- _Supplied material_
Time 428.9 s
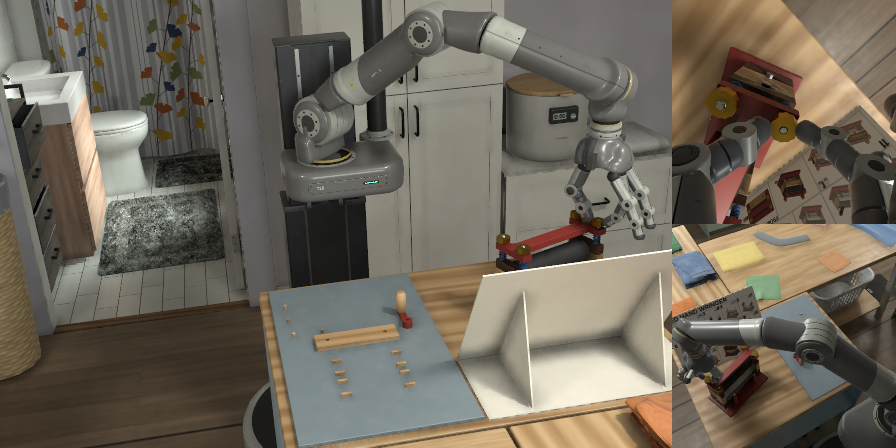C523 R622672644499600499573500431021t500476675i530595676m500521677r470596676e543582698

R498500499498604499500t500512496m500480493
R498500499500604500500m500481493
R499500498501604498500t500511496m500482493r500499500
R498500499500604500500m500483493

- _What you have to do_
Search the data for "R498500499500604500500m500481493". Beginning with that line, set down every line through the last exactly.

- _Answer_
R498500499500604500500m500481493
R499500498501604498500t500511496m500482493r500499500
R498500499500604500500m500483493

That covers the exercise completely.